Some of most common positions are:

  • Homepage
  • Search results
  • Product
  • Cart
  • Error pages
Another most common useful section is autocomplete in the search bar. I wrote a work where you'll find all results after implementation, I think you should find it useful.

Homepage

It's crucial for product recommendations, as reported in Baymard Institute research where 25% of test visitors to scroll down and up the homepage to quickly evaluate the site’s products.

Great commerce experiences rely on effective customer segmentation based on behaviors, demographics, and interests.

Search results

The ideal search page incorporates recommendations that show what other customers viewed and purchased during their browsing, starting from this point to purchase thank you page.

By the way, in this page the filters are so much important too: shown in the left sidebar and only those adherent to search results.

Product

Set up recommended up-sell to show products with similar or higher prices (or both) to increase AOV. This stimulates customers' interest in continuing search, and at the same time allows you to promote a several different related products.

Some years ago Amazon revealed that 35% of its revenue in the product page are made by cross-selling and up-selling sections.

Cart

This page is the perfect moment for up-selling offering complementary items to complete a customer’s order. Remind your customer about the most relevant products browsed.

Up to 25% of customers who click on these recommendations order it.

Error page

When you’re pleasantly browsing your favourite e-commerce, finding a product you like and being hit with a 404 message is a shame!

And take it down your willing to purchase.

Instead of redirecting to other pages on the site or simply showing an error message, why not turn the inconvenience into an opportunity? Use error pages to display:

  • Best sellers: keep your customers engaged with most hot products;
  • Based on browsing history: display items based on the customer’s product breadcrumb;
  • Related/Similar Product: suggest your customer other items similar to what they were searching.

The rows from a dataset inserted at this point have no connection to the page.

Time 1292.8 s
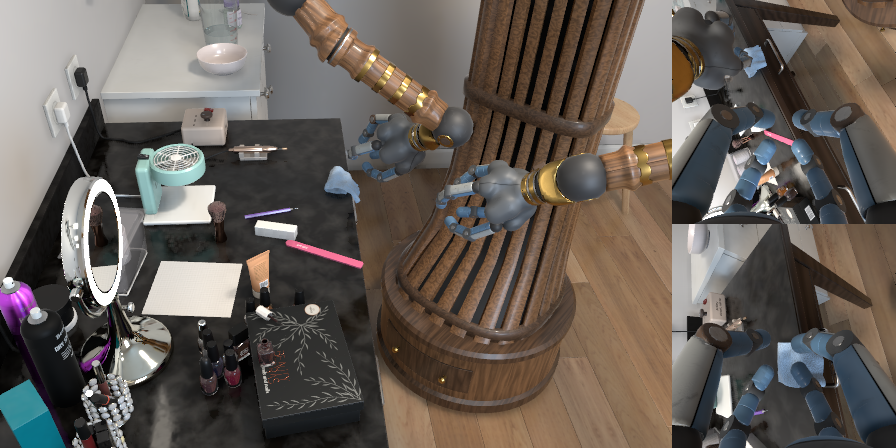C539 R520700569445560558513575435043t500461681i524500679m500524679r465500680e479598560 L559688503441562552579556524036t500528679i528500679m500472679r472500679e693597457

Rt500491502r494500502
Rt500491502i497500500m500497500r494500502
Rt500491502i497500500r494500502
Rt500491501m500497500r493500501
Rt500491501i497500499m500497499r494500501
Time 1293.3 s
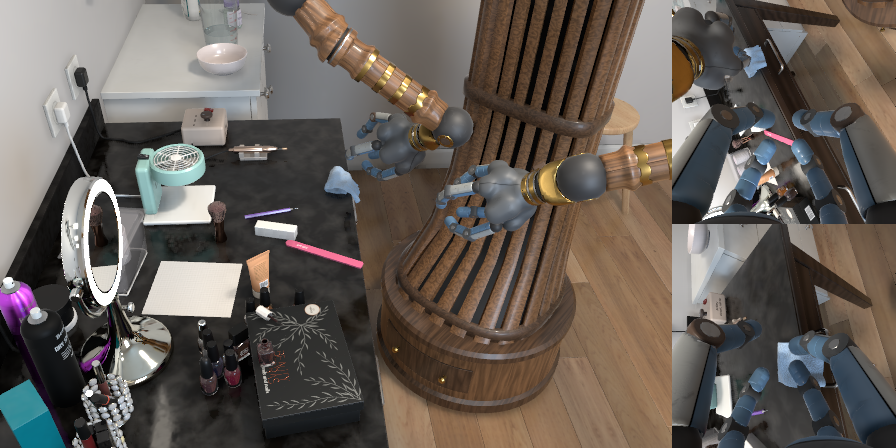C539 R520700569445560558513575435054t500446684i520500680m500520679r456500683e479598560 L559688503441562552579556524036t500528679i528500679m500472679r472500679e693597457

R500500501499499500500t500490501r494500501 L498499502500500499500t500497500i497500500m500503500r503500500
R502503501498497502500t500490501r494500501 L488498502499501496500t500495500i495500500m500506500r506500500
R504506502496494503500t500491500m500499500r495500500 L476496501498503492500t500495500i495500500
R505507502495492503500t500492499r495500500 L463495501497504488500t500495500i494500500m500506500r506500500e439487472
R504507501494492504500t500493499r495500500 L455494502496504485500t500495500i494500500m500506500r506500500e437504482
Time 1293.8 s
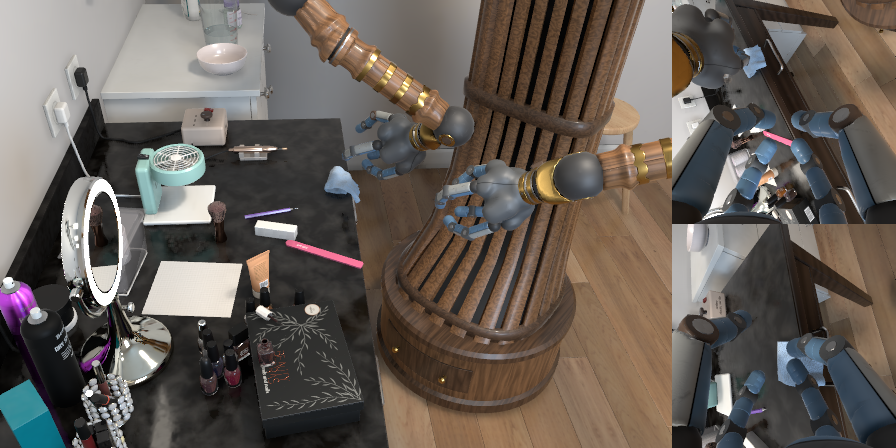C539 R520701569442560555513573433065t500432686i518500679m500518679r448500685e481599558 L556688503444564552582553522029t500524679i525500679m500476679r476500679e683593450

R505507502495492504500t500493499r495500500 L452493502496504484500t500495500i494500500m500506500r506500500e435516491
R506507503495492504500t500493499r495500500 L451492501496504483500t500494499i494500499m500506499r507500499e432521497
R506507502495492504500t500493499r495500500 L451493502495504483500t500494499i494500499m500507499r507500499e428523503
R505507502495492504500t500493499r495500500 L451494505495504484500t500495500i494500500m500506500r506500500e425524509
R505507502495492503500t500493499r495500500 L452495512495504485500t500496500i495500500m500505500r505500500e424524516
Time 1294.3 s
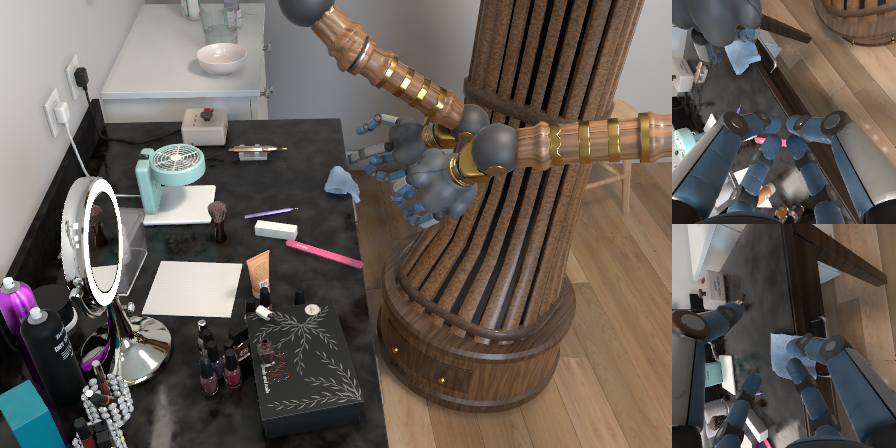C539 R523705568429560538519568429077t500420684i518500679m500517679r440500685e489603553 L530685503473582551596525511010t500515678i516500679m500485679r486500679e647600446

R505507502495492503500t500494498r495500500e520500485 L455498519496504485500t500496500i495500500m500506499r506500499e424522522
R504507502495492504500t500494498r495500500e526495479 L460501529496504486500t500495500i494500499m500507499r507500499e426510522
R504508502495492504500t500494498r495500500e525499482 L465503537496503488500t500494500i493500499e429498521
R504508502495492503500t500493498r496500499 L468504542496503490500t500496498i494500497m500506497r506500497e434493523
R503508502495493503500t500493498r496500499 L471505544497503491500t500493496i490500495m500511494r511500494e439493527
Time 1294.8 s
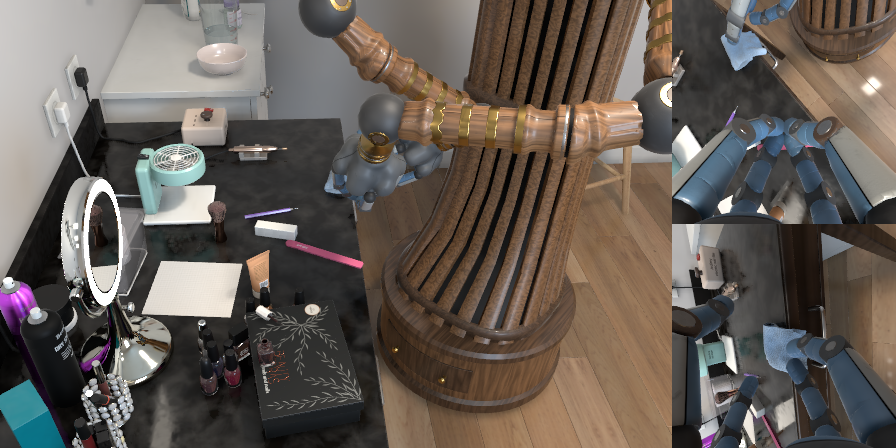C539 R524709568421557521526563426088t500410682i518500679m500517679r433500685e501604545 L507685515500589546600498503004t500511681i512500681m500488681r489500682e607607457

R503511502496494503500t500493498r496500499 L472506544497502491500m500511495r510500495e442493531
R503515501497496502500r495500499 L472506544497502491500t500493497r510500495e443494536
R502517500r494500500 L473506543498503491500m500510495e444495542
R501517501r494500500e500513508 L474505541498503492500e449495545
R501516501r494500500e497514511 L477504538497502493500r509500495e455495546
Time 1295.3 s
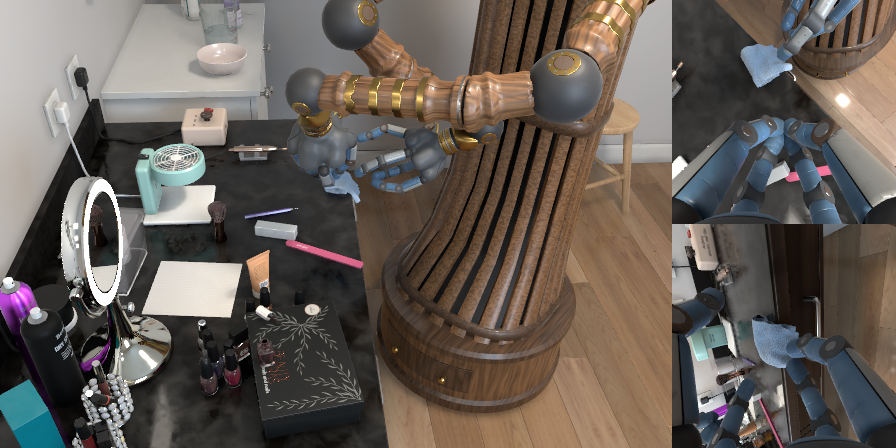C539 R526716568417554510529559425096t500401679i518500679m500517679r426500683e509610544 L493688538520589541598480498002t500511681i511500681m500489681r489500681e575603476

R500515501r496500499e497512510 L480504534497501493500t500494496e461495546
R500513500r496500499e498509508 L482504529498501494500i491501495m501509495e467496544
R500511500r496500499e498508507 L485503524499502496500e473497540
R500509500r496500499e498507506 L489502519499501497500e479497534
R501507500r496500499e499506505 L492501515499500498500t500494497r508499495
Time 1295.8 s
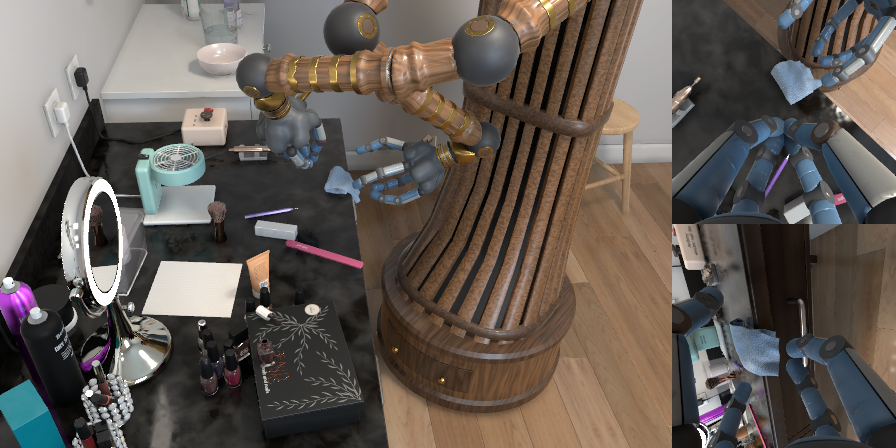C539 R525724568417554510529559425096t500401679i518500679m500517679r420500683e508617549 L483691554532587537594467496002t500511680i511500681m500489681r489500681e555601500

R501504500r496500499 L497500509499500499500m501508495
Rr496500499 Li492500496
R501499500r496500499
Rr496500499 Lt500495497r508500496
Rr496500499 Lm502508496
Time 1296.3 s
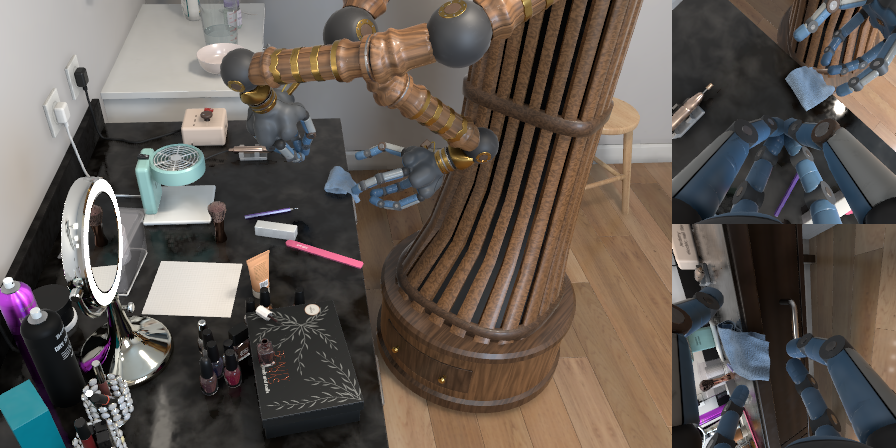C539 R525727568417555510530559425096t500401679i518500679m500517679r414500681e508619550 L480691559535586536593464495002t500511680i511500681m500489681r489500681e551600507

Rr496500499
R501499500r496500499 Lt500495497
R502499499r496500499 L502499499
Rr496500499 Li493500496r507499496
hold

These are some practical examples, applicable today with no technical efforts due most of the recommendation tools are implemented through modules, tracking scripts and / or html markup, where the suggested products are "injected" in real time.

Note – For Advanced Use

Depending on a particular browsing behavior, these contents should be filtered with specific rules based on price or merchandising needs.

Each recommended content, you can also apply an additional subdivision strategy, using information gathered previously about their AOV (Average Order Value) or what products they have recently purchased available:

  • suggesting in Cross Selling section, to a defined cluster (Champion or Frequent Buyer, for example) and offering them all those products with an higher price, because it's more in line with their spending history;
  • suggesting, in search results page (taking advantage of the mispelling too), more relevant products to a specific cluster that is searching somthing useing a generic keyword, for example: white shoes, red bag, etc.;
  • in Cart page, suggest complementary products, most commonly purchased by VIP segment, compared to those they're purchasing.

About Sales Boost

I will write some selected works where there has been a major increase in overall e-commerce sales, with x2, x3 or even x5.

In Work page, you'll find those I selected among the most challenging, starting from oldests, I am continuing updating that, at least once a week.

Subscribe to the newsletter to be notified!

Results implementing recommendations

Here, I increased sales for all funnels sourcing from search by 300%. This means that the business revenue stream has undergone an increase, not by 300%, but a proportional increase to the conversion that occurred from the sessions that started with the use of the search bar.

Example: if 10% of users using search bar for finding a product that it'll be purchased, and the starting conversion rate is 3%, increase it by x2, it means double these sales.

If recommendations were also applied to other on-platform funnels, it would be possible get an exponential sales increase curve.

The revenue stream drastically boosting of marketing automations is applied with recommendations.